How Saber Works
Saber combines static analysis, JavaScript rendering, reputation databases, and AI to deliver a confident risk verdict on any URL — in seconds
The Scanning Process
Every scan follows the same multi-layer pipeline. Each stage builds on the previous one, so the final verdict is grounded in evidence from multiple independent sources.
Submit
Paste a URL, an SMS, an email, or a WhatsApp message — or scan a QR code. Saber automatically extracts the target URL from any message format.
Reputation Check
The URL is checked against Google Safe Browsing and WHOIS / RDAP registry databases before any further analysis runs.
Page Fetch
Saber retrieves the live page content. For sites that rely on JavaScript to render their content, a full browser engine is used to capture the real page.
Signal Analysis
Dozens of signals are evaluated across domain structure, TLS certificate, page content, redirect behavior, and brand patterns — all weighted against each other.
AI Verdict
An AI model reviews all collected signals and issues a structured verdict: a risk classification, a confidence score, and a plain-language explanation.
What We Analyze
Saber evaluates signals across five categories. No single signal is conclusive — the risk verdict reflects the weight of evidence across all of them.
Domain & Infrastructure
- Domain registration age and history
- TLS certificate validity and issuer
- DNS configuration and nameservers
- Subdomain structure patterns
- Top-level domain classification
Content & Brand Analysis
- Credential harvesting form detection
- Brand impersonation indicators
- Deceptive language and urgency patterns
- Cryptocurrency and financial fraud terminology
- Page heading and title analysis
Redirect & Network Behavior
- Redirect chain length and destinations
- Final landing URL verification
- Cross-domain navigation patterns
- Network-level evasion techniques
- Bot-challenge interception detection
Reputation Databases
- Google Safe Browsing threat lists
- WHOIS / RDAP registrant data
- Free hosting platform detection
- Domain age from registry records
- WHOIS privacy and redaction signals
JavaScript Rendering
- Full browser-level page execution
- Single-page application content capture
- Dynamically constructed credential forms
- Cross-origin iframe content analysis
- Runtime evasion pattern detection
TLS & Certificate Signals
- Certificate authority classification
- Common name and subject validation
- Certificate expiry and validity window
- Wildcard and SAN coverage analysis
- Certificate mismatch detection
Built for Arabic Speakers
World's FirstSaber is the world's first phishing scanner that understands social engineering in Arabic — both in the message you submit and in the page content it analyzes.

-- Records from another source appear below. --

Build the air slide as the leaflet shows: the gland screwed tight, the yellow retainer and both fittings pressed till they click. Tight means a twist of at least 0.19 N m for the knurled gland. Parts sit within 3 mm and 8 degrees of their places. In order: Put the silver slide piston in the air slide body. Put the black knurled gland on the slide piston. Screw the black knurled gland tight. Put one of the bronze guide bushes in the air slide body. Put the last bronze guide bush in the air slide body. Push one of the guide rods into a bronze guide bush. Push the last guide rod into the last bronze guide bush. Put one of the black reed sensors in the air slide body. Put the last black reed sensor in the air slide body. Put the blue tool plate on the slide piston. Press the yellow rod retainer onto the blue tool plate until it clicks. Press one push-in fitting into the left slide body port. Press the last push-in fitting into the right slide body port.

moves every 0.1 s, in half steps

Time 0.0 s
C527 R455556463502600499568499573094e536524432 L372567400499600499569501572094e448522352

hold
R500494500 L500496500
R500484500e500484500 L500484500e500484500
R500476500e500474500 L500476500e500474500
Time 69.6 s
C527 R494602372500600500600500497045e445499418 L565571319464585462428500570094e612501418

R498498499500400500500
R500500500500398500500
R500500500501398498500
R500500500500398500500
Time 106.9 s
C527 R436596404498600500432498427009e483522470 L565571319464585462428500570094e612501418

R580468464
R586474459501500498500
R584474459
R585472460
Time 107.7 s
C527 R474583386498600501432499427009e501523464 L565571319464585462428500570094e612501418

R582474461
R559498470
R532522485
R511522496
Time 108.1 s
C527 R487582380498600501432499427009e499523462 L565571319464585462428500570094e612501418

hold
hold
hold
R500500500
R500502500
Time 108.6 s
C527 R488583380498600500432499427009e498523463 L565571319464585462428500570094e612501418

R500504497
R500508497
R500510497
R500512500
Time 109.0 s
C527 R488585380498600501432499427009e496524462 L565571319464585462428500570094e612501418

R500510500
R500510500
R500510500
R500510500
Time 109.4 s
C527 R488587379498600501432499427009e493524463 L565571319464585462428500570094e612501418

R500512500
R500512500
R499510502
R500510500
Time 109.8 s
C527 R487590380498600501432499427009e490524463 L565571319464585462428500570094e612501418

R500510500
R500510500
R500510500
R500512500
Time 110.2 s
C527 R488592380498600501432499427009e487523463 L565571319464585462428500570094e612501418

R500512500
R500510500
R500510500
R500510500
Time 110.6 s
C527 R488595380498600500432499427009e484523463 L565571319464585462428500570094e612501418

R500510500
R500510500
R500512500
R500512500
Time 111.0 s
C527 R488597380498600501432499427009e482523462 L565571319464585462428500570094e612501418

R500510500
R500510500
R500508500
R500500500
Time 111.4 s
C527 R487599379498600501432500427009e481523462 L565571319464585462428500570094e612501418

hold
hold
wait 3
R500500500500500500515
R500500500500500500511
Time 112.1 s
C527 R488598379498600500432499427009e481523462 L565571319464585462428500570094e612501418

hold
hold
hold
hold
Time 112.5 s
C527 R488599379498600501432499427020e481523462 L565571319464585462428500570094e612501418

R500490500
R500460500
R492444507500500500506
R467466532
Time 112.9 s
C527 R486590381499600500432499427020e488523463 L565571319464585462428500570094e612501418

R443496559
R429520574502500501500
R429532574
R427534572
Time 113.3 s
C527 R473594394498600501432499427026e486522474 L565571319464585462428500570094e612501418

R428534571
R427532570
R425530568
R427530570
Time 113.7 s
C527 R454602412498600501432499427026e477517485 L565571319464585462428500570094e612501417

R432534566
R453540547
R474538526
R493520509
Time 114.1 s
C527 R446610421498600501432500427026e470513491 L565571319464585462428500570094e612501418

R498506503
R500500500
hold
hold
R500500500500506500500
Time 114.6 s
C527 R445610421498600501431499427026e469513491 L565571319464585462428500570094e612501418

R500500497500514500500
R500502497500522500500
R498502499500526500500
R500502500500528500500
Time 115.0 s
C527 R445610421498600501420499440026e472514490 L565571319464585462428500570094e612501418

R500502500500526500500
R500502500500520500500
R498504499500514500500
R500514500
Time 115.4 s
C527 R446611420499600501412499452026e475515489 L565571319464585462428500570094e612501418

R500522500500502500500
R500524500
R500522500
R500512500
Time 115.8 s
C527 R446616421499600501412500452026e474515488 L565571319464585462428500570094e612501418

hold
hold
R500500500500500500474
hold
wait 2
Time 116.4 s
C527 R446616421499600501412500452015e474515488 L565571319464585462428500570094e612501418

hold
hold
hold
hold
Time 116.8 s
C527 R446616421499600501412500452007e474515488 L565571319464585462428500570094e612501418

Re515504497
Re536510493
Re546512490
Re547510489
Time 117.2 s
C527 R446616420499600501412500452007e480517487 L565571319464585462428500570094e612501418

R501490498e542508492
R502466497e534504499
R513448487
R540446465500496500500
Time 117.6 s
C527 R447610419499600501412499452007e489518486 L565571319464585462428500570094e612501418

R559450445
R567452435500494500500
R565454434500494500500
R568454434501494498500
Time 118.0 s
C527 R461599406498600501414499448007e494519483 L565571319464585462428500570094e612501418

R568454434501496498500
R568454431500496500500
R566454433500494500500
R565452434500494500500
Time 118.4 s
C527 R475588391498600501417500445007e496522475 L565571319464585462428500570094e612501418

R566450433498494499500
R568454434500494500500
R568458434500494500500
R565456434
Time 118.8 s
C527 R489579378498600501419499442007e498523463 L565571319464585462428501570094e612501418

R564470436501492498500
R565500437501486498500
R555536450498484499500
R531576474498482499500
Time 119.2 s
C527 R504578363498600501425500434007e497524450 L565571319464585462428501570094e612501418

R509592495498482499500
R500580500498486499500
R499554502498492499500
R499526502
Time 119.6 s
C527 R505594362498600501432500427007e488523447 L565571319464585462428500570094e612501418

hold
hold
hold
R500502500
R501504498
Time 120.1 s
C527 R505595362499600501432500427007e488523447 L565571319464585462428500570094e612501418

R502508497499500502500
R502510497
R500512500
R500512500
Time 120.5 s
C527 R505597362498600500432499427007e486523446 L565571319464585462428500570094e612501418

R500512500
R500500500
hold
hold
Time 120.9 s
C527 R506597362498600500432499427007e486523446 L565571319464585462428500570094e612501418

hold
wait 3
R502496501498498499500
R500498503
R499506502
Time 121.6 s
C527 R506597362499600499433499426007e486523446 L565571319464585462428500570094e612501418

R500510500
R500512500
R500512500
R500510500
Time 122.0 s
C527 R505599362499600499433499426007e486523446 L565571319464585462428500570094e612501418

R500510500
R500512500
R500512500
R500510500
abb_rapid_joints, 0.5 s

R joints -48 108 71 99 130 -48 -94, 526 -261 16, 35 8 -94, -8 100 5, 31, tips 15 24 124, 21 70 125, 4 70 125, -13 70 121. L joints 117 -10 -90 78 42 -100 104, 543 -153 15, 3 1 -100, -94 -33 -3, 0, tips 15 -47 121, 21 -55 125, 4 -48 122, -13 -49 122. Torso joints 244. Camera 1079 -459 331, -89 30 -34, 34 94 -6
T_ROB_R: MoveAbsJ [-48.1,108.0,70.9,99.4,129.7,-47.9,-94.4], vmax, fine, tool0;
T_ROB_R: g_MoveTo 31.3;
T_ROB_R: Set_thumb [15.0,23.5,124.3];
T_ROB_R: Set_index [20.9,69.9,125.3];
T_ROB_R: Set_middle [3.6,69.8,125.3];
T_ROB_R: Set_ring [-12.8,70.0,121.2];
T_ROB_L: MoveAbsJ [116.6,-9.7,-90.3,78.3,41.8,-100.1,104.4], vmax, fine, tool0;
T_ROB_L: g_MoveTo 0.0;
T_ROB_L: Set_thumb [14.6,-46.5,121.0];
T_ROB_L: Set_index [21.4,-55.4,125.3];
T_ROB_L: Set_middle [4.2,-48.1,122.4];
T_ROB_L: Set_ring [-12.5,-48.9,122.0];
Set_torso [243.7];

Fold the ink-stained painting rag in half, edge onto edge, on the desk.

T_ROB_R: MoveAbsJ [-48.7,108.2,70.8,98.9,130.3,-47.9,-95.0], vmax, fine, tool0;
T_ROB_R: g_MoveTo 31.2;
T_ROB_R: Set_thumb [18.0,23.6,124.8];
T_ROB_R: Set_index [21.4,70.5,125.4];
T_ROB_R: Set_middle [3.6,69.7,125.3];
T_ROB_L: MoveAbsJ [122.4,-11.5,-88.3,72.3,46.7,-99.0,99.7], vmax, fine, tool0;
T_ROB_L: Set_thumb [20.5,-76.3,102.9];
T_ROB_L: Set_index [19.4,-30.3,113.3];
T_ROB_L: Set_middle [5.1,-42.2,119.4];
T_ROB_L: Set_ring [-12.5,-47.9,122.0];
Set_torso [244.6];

Arabic social engineering in messages
When you paste an Arabic SMS, WhatsApp message, or email, Saber reads it natively. It detects urgency language, impersonation patterns, prize-scam phrasing, and suspicious keywords written in Arabic — not just transliterated or translated text.
Arabic page content analysis
Saber analyzes the full Arabic text of a phishing page — headings, body copy, form labels, and call-to-action buttons. Brand impersonation, financial fraud terminology, and deceptive language are detected directly in Arabic without any translation step.
Language-aware AI explanations
When the submitted message or scanned page is in Arabic, the AI verdict and explanation are delivered in Arabic. You receive threat context in your language — not a machine-translated afterthought.
AI Verdict Layer
After all signals are collected, an AI model reviews the full picture and issues a structured verdict with a confidence score and a plain-language explanation — available in English and Arabic.
Holistic evaluation
The AI model does not act on any single signal in isolation. It weighs the full body of evidence — domain, content, behavior, and reputation — together.
Structured output
The model always returns a typed verdict: a risk classification, a confidence level, and a plain-language explanation. No ambiguous free-text parsing.
Bilingual explanations
AI explanations are available in both English and Arabic, so users always receive threat context in their preferred language.
Risk Levels
Every scan produces one of three verdicts. When the evidence is ambiguous, Saber errs on the side of caution.
No significant threat indicators were found. The domain, content, and behavior all appear consistent with a legitimate site.
One or more signals warrant caution. The site may be legitimate, but we recommend not submitting credentials or sensitive information.
Strong evidence of phishing, malware, or credential harvesting. Do not proceed — report the URL to your security team.
Built for Trust
Every scan generates a shareable public report with a permanent URL. Security researchers, IT teams, and individuals can document and share threat findings — no account required to view a report.
Shareable public reports
Every scan generates a permanent public report URL you can share with anyone — no account needed to view it.
Independent signal sources
Saber cross-references multiple independent data sources so no single compromised or outdated feed can skew the verdict.
Results cached for performance
Recently scanned URLs return instantly from cache. Results are refreshed automatically as cache entries expire.